La tenerezza è forte
di Pierangelo Sequeri
«L’idea che una 'rivoluzione della tenerezza' possa cambiare il verso del tempo e lo sguardo sul mondo non è così intuitiva. Per come ci sentiamo, nel momento presente, ce l’aspettiamo come una trovata della pubblicità di cioccolatini e pannolini, più che come parola d’ordine per la ricostruzione del legame sociale. Non che ci dispiaccia l’idea di trovare più tenerezza, nella nostra vita, naturalmente. Nella nostra immaginazione, però, la tenerezza è soprattutto una virtù privata, adatta per i rapporti brevi delle nostre confidenze occasionali, dei nostri amori intimi, delle nostre piccole prossimità. È importante, certo, ma è pur sempre una qualità di complemento dei momenti di distensione, un’aura sentimentale dei tempi liberi. (...)

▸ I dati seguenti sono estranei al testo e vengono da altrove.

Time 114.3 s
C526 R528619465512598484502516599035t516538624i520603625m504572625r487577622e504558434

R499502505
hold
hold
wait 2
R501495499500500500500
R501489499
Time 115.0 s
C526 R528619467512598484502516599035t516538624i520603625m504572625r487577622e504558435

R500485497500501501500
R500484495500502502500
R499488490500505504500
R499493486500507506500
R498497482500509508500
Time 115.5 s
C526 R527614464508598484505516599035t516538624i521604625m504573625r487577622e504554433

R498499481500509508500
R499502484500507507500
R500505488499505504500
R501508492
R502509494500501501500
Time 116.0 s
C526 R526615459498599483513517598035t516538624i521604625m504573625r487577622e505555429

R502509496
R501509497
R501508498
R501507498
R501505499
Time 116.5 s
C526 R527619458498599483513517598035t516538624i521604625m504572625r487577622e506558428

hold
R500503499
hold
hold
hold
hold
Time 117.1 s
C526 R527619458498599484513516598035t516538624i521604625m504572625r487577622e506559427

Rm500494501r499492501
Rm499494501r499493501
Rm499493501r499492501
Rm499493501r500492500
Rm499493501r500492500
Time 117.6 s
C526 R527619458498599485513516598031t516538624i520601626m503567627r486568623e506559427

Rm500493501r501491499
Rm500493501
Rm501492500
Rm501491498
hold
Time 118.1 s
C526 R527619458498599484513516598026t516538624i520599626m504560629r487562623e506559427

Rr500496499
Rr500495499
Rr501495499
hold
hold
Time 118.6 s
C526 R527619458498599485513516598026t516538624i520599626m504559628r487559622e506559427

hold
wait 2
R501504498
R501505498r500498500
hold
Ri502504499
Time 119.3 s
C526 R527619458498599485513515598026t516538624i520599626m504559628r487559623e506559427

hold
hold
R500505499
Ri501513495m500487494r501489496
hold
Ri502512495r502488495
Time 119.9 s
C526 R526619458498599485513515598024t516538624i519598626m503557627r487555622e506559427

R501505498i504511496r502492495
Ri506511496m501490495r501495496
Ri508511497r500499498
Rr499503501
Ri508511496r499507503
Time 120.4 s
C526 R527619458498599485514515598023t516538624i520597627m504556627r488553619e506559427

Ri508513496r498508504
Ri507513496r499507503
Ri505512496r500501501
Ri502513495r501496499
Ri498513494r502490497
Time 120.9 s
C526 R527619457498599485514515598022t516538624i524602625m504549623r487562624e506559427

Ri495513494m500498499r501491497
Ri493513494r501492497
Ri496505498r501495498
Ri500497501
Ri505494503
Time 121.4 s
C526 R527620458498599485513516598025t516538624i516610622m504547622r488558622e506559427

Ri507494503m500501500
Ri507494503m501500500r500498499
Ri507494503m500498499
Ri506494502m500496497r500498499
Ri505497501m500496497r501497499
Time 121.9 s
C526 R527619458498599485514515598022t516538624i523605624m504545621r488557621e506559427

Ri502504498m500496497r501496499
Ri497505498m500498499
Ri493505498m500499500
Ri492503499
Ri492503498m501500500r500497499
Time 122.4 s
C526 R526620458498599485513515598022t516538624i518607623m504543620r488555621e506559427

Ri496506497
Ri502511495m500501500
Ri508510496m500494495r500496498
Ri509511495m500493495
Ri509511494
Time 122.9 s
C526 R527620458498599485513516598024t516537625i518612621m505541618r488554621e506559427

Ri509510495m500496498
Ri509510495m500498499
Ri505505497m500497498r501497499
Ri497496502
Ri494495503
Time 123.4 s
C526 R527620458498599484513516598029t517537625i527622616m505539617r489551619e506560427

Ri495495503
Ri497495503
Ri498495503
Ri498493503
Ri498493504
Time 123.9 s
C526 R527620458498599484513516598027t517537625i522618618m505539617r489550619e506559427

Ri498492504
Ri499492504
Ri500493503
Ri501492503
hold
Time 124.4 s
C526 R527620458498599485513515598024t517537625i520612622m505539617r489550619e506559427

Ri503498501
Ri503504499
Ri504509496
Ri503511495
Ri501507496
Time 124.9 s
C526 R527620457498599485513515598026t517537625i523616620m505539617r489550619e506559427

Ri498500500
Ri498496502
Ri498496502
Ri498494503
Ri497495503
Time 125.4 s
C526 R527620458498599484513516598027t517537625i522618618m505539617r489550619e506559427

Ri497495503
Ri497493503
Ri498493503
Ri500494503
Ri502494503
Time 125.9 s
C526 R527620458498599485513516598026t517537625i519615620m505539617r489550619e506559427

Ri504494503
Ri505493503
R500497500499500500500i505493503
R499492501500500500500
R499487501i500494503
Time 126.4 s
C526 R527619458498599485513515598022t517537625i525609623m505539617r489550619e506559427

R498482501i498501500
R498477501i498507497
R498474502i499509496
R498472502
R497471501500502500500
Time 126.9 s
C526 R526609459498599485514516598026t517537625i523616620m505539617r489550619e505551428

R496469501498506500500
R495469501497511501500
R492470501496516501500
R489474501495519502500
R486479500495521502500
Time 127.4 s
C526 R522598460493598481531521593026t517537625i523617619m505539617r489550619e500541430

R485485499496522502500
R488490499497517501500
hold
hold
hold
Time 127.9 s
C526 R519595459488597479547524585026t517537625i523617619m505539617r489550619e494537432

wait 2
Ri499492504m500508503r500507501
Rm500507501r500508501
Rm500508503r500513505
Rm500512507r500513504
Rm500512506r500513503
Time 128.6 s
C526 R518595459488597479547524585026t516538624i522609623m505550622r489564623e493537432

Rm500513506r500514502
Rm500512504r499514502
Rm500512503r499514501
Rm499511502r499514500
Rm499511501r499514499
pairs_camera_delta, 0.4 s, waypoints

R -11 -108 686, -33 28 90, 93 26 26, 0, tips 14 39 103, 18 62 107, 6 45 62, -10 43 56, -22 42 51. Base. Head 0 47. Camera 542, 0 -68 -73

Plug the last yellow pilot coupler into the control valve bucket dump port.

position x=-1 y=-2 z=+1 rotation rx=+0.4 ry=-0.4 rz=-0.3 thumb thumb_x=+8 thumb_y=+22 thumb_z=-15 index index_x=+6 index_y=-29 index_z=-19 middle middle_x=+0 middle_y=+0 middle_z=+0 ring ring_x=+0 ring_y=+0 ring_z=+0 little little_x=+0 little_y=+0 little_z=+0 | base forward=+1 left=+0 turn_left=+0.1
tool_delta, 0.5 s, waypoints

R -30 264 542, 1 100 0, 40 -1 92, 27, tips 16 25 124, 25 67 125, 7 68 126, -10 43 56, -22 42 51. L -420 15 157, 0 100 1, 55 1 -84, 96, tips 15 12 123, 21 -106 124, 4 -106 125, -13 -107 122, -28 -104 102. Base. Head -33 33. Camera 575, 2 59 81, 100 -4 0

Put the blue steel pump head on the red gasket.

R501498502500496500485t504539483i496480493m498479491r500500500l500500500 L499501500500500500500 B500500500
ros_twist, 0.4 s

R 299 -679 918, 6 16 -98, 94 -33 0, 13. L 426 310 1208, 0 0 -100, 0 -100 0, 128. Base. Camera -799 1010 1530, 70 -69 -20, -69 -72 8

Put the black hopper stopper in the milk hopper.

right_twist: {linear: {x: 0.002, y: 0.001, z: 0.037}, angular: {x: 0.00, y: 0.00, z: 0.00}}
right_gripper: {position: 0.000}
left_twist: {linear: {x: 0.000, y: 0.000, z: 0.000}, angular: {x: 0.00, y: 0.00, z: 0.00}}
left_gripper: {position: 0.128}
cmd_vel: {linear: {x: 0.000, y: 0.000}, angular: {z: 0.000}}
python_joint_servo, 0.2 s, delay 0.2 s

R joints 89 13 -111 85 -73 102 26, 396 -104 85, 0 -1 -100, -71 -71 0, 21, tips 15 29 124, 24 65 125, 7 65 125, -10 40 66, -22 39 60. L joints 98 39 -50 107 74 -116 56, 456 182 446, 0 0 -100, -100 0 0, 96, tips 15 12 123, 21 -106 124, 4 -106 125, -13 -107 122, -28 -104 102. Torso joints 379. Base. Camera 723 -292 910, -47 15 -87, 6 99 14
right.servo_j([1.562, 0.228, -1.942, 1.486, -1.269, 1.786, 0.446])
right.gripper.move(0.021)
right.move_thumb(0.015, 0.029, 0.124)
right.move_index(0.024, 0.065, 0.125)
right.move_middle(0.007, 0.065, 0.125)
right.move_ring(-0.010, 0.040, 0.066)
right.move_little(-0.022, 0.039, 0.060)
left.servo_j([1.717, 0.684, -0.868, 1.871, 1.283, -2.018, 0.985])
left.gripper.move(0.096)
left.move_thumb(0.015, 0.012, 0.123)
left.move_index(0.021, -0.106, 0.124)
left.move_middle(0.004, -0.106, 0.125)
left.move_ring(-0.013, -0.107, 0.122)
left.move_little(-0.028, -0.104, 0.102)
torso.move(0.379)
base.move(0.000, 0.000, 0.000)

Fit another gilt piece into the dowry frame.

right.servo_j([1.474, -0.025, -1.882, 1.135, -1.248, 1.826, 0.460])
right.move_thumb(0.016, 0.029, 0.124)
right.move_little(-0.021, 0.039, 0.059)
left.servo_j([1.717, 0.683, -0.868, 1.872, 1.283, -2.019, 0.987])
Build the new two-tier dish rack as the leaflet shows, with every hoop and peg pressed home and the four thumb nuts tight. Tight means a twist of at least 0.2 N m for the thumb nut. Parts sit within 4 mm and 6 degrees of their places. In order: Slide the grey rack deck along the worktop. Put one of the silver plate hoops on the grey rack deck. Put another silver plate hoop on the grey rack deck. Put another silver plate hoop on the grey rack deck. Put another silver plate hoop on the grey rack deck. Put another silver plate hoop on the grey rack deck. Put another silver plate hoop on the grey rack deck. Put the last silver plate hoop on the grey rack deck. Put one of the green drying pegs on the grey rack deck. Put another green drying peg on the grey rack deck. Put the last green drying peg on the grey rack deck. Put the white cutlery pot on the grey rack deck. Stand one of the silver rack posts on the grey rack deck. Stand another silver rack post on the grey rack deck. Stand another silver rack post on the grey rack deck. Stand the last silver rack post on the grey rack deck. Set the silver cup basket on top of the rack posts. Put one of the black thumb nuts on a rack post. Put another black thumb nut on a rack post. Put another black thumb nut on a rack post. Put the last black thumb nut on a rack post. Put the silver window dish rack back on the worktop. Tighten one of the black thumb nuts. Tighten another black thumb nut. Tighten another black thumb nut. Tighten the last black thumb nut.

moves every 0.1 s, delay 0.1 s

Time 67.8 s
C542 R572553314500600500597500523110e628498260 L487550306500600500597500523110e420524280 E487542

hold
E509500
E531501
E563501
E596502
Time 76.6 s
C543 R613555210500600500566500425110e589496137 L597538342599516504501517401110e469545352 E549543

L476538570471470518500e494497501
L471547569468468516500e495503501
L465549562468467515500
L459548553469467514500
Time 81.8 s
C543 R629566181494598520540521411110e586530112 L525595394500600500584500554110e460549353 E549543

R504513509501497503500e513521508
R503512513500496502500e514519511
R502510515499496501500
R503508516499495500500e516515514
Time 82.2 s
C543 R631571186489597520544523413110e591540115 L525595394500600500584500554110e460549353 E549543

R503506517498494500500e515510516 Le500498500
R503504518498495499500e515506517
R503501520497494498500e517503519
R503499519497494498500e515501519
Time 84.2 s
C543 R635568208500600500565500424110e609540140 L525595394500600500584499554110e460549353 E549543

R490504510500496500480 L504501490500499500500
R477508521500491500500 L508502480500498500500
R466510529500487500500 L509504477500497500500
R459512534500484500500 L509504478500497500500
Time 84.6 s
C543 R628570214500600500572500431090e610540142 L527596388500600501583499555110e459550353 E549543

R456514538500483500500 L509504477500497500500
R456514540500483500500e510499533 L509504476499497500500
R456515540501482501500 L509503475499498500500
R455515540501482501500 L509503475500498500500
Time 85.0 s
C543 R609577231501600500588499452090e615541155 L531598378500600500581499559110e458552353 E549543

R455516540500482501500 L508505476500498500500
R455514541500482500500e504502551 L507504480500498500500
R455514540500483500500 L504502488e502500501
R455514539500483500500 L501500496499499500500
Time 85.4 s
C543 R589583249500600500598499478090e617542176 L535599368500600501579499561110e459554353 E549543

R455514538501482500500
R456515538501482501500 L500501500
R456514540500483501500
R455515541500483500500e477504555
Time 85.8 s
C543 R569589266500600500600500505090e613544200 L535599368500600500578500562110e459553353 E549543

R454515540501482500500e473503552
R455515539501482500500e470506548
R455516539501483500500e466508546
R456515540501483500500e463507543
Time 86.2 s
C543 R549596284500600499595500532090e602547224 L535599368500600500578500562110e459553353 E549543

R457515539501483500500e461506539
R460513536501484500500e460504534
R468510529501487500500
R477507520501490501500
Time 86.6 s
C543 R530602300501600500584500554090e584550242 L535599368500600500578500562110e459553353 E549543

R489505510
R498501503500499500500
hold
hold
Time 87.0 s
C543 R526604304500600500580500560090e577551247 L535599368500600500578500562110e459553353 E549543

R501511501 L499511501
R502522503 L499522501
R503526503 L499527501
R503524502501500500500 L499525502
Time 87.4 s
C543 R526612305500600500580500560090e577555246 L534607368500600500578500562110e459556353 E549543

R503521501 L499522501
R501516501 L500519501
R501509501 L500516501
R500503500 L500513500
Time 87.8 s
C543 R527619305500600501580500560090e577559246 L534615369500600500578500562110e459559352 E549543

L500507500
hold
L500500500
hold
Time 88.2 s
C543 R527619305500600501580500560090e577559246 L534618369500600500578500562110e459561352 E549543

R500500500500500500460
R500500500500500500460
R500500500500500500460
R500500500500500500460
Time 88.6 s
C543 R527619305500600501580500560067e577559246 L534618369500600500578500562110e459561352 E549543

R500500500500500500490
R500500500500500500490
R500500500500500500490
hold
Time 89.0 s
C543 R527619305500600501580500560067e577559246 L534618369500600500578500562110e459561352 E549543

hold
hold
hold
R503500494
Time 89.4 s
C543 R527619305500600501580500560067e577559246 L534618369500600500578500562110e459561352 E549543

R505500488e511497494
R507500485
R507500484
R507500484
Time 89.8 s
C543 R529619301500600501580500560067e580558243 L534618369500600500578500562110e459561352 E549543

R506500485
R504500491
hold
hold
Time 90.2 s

Nelle cose serie della vita, insomma, per la tenerezza non c’è campo. (...)
In realtà, la tenerezza autentica è immedesimazione profonda con la vulnerabilità della vita e condivisione pensosa della finitezza che nutre e sorregge i suoi amori. Qui la tenerezza è forza suprema, che invita ad abbandonare ogni delirio di onnipotenza, come anche ogni resa del desiderio: la tenerezza cerca la salvezza di ciò che è umano in ogni umano».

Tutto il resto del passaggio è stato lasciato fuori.